Gynécologue

Gynécologue, le médecin spécialiste de la femme.

La vie d’une femme est régie par des transformations physiologiques de son corps : puberté, contraceptioin, grossesse, maladies, etc. C’est le rôle du gynécologue de prévenir et d’intervenir auprès des femmes pour les aider à mieux connaître leur corps.

Grâce à cette fiche et aux témoignages de Cindy, Elie et Camille, tous les trois gynécologues dans un cabinet, un centre médical et un hôpital, vous comprendrez mieux le quotidien d’un gynécologue, les compétences à avoir et le salaire.

En quoi consiste le métier de gynécologue ?

Cindy : Le gynécologue est un médecin spécialiste de l’appareil génital de la femme.

Elie : Il a un rôle d’expertise, de conseil et de soignant auprès des femmes. Il est là pour parler de sexualité, de contraception ou encore de dépistage du cancer. 

Camille : Il est à l’écoute des envies et des problèmes des femmes, que ce soit avant, pendant ou après une grossesse.

Qu’est-ce que vous aimez le plus dans votre métier ?

Cindy : Accompagner et contrôler la grossesse d’une femme enceinte jusqu’à la naissance du bébé est pour moi la partie la plus intéressante du métier.

Elie : Le suivi des patients, l’écoute et la prévention sont des missions très importantes dans notre quotidien.

Camille : C’est un métier de pointe, très connecté, à base d’analyses.

Qu’est-ce que vous aimez le moins ?

Cindy : Il faut savoir faire preuve de sang-froid pour être réactif face à des situations compliquées et savoir rester diplomate.

Elie : Il faut être résistant à la fatigue et au stress. Il y a parfois des gardes à faire la nuit, pour les urgences.

Camille : Et à l’hôpital, les horaires sont irréguliers : on peut travailler de jour comme de nuit, le week-end et aussi les jours fériés.

Quelles sont les qualités requises pour exercer ce métier ?

Cindy : La communication est aussi essentielle pour prévenir les patients des risques et des maladies, des pratiques de consultation ou encore pour les aiguiller dans leur future grossesse.

Elie : L’écoute des patientes est primordiale.
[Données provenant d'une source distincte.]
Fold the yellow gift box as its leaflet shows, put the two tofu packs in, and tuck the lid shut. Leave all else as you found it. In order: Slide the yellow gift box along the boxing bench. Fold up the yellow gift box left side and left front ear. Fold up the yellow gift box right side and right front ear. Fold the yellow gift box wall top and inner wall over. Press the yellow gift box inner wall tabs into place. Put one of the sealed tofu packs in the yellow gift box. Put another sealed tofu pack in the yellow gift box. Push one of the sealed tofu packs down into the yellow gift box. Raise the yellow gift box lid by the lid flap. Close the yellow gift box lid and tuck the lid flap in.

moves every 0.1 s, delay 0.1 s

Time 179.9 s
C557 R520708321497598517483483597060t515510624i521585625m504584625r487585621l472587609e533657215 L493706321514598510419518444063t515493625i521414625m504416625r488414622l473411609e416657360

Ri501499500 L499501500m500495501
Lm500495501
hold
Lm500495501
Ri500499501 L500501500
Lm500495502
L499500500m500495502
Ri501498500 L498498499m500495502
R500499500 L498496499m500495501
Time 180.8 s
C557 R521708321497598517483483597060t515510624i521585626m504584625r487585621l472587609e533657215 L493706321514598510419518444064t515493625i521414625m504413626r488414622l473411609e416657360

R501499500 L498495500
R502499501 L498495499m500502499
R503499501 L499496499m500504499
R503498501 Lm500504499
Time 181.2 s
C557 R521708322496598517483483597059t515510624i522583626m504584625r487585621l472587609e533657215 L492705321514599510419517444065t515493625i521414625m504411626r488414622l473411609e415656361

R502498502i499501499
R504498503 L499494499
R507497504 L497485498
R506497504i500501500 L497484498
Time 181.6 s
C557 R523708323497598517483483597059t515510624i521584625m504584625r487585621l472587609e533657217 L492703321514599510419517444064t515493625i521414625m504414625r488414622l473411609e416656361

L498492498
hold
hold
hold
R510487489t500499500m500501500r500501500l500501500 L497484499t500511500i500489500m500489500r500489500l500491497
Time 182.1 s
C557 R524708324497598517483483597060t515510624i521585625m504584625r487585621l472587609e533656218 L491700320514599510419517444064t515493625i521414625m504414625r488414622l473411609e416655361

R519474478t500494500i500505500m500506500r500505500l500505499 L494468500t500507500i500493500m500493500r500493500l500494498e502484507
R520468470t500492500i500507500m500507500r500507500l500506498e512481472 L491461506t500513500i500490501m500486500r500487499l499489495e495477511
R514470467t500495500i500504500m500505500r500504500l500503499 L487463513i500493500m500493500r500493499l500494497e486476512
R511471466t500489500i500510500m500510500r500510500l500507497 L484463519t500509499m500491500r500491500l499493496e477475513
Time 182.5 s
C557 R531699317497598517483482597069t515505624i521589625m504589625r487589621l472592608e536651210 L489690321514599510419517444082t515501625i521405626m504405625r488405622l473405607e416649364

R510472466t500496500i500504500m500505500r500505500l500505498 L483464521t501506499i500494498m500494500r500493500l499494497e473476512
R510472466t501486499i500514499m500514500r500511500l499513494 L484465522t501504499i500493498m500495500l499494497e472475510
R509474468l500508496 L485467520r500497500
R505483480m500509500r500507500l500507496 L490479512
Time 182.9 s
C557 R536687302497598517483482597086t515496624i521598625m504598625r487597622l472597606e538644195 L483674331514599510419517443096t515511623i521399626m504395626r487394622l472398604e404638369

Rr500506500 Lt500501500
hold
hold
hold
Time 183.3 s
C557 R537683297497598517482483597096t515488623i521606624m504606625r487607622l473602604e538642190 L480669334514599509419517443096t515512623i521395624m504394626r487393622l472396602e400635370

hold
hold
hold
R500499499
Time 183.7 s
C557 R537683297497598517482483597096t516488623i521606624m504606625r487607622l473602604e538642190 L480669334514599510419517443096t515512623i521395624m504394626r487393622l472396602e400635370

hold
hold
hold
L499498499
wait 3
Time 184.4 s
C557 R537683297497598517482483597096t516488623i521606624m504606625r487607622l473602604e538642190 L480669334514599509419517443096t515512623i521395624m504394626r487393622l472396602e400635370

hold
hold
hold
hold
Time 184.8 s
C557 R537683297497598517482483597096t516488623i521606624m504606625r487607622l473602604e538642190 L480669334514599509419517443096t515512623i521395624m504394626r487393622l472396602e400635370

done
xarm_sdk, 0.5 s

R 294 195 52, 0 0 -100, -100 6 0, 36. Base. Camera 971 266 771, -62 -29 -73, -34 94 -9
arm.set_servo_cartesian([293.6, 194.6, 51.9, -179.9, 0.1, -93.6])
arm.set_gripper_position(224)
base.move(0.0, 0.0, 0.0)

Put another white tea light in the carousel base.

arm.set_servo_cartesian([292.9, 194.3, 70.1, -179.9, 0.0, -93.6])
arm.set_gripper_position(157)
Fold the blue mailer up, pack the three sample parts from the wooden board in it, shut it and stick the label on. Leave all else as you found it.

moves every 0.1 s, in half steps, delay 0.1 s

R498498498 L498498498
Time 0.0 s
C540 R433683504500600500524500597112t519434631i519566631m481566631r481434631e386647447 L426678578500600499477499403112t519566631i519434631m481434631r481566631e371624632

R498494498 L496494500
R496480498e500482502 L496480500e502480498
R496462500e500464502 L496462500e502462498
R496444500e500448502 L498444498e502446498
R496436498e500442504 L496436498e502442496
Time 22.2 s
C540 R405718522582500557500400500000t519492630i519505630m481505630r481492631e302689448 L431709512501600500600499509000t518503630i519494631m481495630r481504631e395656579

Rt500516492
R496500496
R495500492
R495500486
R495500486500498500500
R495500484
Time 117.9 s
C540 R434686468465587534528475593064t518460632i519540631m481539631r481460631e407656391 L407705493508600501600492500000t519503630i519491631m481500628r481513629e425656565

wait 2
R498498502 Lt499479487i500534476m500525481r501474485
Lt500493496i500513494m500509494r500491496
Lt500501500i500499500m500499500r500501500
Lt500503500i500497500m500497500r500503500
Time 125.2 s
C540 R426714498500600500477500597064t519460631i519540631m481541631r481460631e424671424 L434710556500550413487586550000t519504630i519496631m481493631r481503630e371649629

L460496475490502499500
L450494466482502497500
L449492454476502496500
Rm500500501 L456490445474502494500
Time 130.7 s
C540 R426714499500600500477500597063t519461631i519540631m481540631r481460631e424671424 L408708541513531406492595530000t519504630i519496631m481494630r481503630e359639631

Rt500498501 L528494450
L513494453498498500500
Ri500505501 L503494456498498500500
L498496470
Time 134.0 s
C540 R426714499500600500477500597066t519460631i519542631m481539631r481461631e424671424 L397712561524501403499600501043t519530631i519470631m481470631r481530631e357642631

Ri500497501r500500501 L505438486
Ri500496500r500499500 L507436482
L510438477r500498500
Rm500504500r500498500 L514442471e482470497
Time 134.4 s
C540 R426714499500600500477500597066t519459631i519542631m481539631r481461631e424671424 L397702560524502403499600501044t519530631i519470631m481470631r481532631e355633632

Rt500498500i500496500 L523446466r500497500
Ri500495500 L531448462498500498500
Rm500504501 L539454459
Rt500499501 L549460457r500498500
Et il faut être rigoureux lors des examens pratiqués. Une consultation n’est pas forcément un moment agréable pour les femmes, autant être doux et prévenant.

Camille : A mon avis, il faut faire preuve d’empathie et aussi de psychologie, surtout s’il y a un problème médical à annoncer.

Quelles sont les formations pour devenir gynécologue ?

Il faut faire des études longues de médecine pour devenir gynécologue, puisque la gynécologie est une spécialité de la médecine.

Après une première année d’études de médecine générale (PACES : première année commune des études de santé) avec un concours très sélectif en fin d’année, les 5 années suivantes servent aux apprentissages théoriques et pratiques, et c’est le concours de fin de 5e année qui permet d’accéder à l’internat selon les résultats et la spécialité choisie. Pour devenir gynécologue, il faudra ensuite encore compter entre 4 et 5 ans d’études. C’est le diplôme d’études spécialisées (DES) de gynécologie médicale ou de gynécologie obstétrique qui valide le métier.

Y a-t-il un concours ?

En tant que médecin, le gynécologue doit avoir franchi toutes les étapes du cursus des études de médecine : Paces (première année commune aux études de santé) concours, 2e, 3e, 4e, 5e et 6e années de médecine, avec les concours associés.

Existe-t-il des écoles de gynécologue ?

Sans une école de médecine, impossible de se diriger vers ce métier.

Quel est le salaire d’un gynécologue ?

Le salaire d’un gynécologue débute à 45K€ et peut aller jusqu’à 100K€. Cela dépend surtout de l’expérience et du lieu de travail (libéral, en clinique privée ou hôpital public).

Quels conseils donneriez-vous aux personnes qui souhaitent exercer ce métier ?

Cindy : Soyez patient et acharné de travail ! Les études de médecine sont longues mais en valent la peine.

Elie : Il faut aimer la médecine et son métier.

Camille : Restez en constante veille médicale. La recherche scientifique doit être un de vos centres d’intérêt.

Quel autre métier auriez-vous pu choisir ?

Cindy : Obstétricien pour intervenir aussi pendant et après l’accouchement.

Elie : Un métier dans la recherche.

Camille : Pour moi, ce serait plutôt une fonction de direction dans la santé publique, comme médecin chef de service ou administrateur de l’hôpital, par exemple.